If you end up with a disagreement somewhere, be honest with that, too, instead of trying to continue the conversation. For example, if your partner says, “I wish you’d give me more blow jobs”, instead of quickly firing a retort that says, “I wish you went down on me more too”, take a breath. Think of how what they requested made you feel. And then share your reflection. “I got scared when you said you needed more blow jobs. I heard that I wasn’t good enough for you.” is an honest response that gets you closer to common ground. And then, you will better work to fix the issues that arise.
Be clear.
Being clear and direct is the best way to minimize disagreements and share exactly what you need to with your partner during your sex talk. When you’re looking at how to talk about sex with your partner, you’ll see that being direct is best. Use anatomical terminology for sex parts, say exactly what you want or don’t want in the bedroom, and make it clear for them to understand. Clarity takes confidence, so take a deep breath and say what you mean.

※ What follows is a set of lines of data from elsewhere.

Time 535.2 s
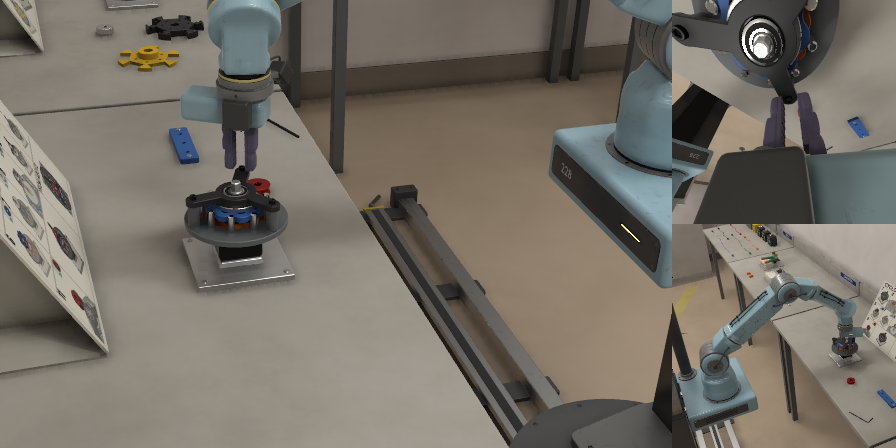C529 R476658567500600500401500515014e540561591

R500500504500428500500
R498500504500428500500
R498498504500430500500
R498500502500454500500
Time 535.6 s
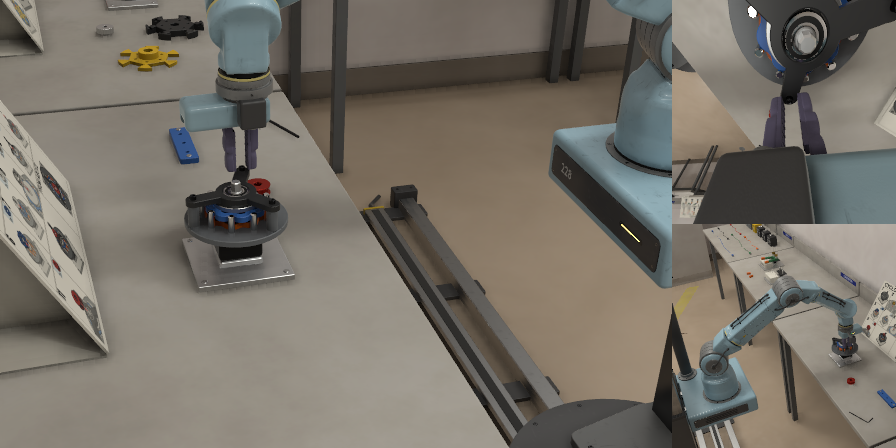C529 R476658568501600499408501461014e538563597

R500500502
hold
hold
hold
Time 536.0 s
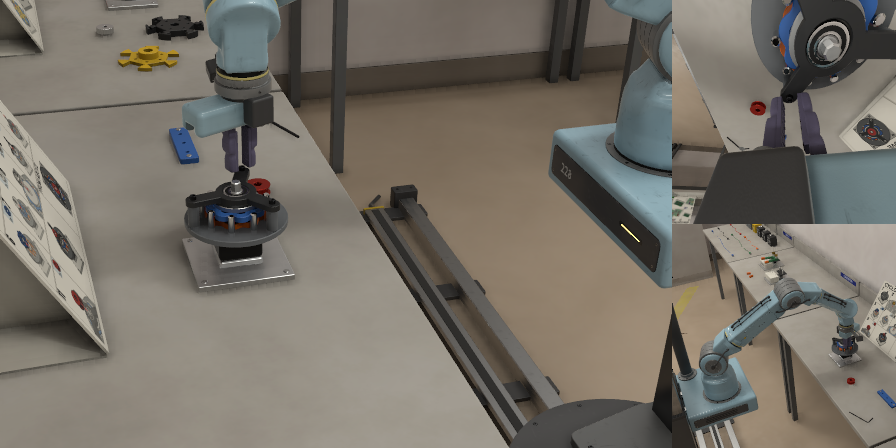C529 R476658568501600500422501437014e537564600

This is especially true if you’re trying to manage how to talk about sex in a new relationship. Your partner may be especially unclear about what you need or desire in the bedroom in these more recent relationships. Avoid generic terms like “getting down” or “sexy time”- they leave a lot to the imagination and are prone to creating confusion. Instead use terms that allow little room for confusion- “cunnilingus”, “penis,” and “clitoral orgasm” are clear and help your partner understand exactly what you want and desire.

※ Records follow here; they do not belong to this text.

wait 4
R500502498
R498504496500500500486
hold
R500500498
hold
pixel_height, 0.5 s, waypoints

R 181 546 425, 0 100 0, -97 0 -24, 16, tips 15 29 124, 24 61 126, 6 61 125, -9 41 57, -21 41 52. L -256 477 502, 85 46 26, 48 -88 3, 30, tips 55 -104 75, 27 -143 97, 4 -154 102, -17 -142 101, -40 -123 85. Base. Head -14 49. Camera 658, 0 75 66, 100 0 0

Check to make sure everyone is heard.
This is key if you’re looking about how to talk about sex in a relationship, but it’s also a great tip beyond these sex conversations. Periodically stop and ask your partner if they’ve heard what you’ve said. In fact, it’s ok to ask the question, “Would you mind telling me what you just heard?” Checking in with your partner to see if they heard you is the ultimate gauge of whether you shared an effective communication with them. There are probably tons of things going through your head when you’re trying to talk about sex, and the same is true for them. It’s a tricky subject for so many. Periodically stopping the conversation to allow everyone to hear is key.
If you’re looking for how to talk about sex in a relationship, remember that it’s also important to think about how to hear during the sex talk. With such a loaded topic and the potential for some discomfort, there could be real reasons why people are struggling to hear one another. While your partner is talking, make sure to make eye contact if possible. Take a break from forming your next thought in your head to just listen to what they have to say. That may mean your conversation moves slower, but if it means that everyone feels heard and validated, it’s worth it.
So be brave and have those challenging conversations! It may be hard learning how to talk about sex with your partner or how to talk about sex in a new relationship, but it is absolutely worth it so that you get what you need from your romantic and sexual relationships. Don’t leave your pleasure up to chance. With these tips about how to talk about sex with your partner, you should be able to clearly get your point across and stay conflict free.